Since most cities have been constructed in the vicinity of or on sedimentary basins, geotechnical earthquake engineering devotes particular attention to effects of the sedimentary basins. Basin edge curvature deposited with soft soils are capable to trap the body waves and generated surface waves within the deposit layers. Such waves could create stronger and lengthier vibrations than those estimated in a 1D analysis that assumes the shear waves to be vertically propagated.
Although critically important, the 2D effect of the site has not been included in seismic codes and standards of the world. This might be due to the fact that the site effect depends on a number of parameters such as the site geometry, the type of wave excitement, properties of the materials, etc. that in return make it almost out of the question to make predictions about the effect. This study was an effort to compare the responses of four sedimentary basins with hypothetical geometries of rectangular, trapezoidal, elliptical, and triangular shapes in order to examine the effect of the geometrical shape of the basin on its responses and the extent of the response sensitivity to the excitation frequency of the wave. The study assumed the edge to depth proportion to be both constant and equal in all four basins so that the effect of the geometrical shape could be equally examined and compared in all four basins.      
Material and methods
In order to validate the results of the sedimentary basin modeling, firstly, ABAQUS finite element software was used to create a free field motion of a semi-circular alluvium valley in accordance with Kamalian et al. (2006) and Moassesian and Darvinsky (1987).  Then, the results from the model were compared with those from the above mentioned studies. The following descriptions are to present the model in details.

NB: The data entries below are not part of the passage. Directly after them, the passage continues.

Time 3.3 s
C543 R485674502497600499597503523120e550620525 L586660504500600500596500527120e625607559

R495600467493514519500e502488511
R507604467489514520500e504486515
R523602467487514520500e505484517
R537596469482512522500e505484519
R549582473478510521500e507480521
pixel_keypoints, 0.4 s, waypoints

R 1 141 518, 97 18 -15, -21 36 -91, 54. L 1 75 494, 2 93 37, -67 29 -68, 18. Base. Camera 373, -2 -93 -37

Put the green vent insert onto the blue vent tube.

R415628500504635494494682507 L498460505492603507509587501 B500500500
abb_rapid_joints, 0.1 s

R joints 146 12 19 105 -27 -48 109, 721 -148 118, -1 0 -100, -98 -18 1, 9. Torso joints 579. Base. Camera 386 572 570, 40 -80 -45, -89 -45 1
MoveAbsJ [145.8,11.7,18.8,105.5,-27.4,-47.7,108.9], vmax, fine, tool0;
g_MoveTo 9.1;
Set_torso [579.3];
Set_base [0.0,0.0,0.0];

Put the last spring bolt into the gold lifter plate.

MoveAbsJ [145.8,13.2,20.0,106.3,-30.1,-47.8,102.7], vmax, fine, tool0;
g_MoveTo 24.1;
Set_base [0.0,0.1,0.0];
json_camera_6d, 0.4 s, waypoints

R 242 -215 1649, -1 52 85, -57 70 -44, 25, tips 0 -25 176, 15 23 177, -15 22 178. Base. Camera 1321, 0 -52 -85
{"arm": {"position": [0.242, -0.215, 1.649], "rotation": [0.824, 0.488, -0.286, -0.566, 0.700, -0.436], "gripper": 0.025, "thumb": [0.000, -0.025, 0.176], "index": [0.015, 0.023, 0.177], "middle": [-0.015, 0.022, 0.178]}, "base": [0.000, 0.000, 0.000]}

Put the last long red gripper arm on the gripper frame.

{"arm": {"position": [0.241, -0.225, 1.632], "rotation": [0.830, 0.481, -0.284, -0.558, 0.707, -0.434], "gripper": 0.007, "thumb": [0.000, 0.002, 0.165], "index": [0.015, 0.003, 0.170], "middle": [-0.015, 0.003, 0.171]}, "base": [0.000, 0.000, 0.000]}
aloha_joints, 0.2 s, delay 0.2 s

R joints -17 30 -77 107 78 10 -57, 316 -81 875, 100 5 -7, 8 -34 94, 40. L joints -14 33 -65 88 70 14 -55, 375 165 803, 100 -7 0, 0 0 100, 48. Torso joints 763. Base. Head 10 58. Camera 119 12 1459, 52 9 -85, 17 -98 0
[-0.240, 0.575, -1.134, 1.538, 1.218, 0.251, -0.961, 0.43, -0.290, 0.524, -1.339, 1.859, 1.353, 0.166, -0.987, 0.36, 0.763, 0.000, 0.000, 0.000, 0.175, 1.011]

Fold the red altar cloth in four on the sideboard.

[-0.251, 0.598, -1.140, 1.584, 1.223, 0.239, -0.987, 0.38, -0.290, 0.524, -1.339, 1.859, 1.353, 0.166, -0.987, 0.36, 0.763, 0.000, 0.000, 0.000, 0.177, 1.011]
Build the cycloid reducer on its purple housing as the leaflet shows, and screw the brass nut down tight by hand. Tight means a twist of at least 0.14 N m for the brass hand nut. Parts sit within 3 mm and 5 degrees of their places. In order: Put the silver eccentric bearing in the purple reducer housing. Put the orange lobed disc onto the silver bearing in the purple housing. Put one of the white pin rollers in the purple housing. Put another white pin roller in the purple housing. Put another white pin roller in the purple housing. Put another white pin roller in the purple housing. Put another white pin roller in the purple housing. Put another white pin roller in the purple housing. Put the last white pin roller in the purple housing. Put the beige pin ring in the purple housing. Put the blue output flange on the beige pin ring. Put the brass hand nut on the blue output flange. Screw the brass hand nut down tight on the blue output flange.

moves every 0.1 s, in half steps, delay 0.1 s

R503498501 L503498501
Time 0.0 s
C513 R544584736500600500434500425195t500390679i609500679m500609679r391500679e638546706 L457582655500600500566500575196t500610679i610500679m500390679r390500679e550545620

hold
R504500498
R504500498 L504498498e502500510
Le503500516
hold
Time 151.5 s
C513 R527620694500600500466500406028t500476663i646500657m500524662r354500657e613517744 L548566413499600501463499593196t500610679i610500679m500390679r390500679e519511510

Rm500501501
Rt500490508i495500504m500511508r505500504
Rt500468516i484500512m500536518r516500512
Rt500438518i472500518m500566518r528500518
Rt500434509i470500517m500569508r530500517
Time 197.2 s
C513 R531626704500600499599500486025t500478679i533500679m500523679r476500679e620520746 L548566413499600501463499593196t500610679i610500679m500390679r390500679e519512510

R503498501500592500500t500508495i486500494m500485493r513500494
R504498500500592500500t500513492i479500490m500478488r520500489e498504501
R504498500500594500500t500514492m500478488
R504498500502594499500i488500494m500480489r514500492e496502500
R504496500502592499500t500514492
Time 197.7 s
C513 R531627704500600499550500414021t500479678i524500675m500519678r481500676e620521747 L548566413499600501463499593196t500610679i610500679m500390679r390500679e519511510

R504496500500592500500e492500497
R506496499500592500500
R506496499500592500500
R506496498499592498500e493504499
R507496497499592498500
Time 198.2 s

To evaluate the geometrical effect of the sedimentary basin on its response, the authors relied on the software to examine four sedimentary basins with the fundamental frequency (2.04 Hz). The basins enjoyed rectangular, trapezoidal, elliptical, and triangular geometrical shapes with a constant edge to depth proportion (49m to 300m respectively). The implicit method was also applied to perform the dynamic analysis. The materials were all viscoelastic and homogeneous. The soil behavior/treatment model was considered to be of a linear nature.  The Rayleigh damping model was used to specify the damping level. The soil element was a plane strain and SV waves (the Ricker wavelet) were used for seismic loadings in a vertical dispersion. The side boundaries (right and left) of the model were of a combinational type (viscous and free field boundaries); the down side boundary was composed of viscous. To achieve higher levels of wave absorptions, heavy columns were used as the free filed columns.
Next, it was the time to conduct the 1D analysis of the site. Three waves were in use in order to examine the effect of the frequency content of the excitation load on the basin response: 1) a wave with the dominant frequency of 1Hz that was out of the frequency range of all basins (2.04 Hz), a second wave with the dominant frequency of 2Hz that was close to the fundamental frequency of all basins, and a third wave with the dominant frequency of 4Hz. The waves were applied to a 2Dmodel. The results were compared with those obtained from a 1Dmodel in terms of the timing.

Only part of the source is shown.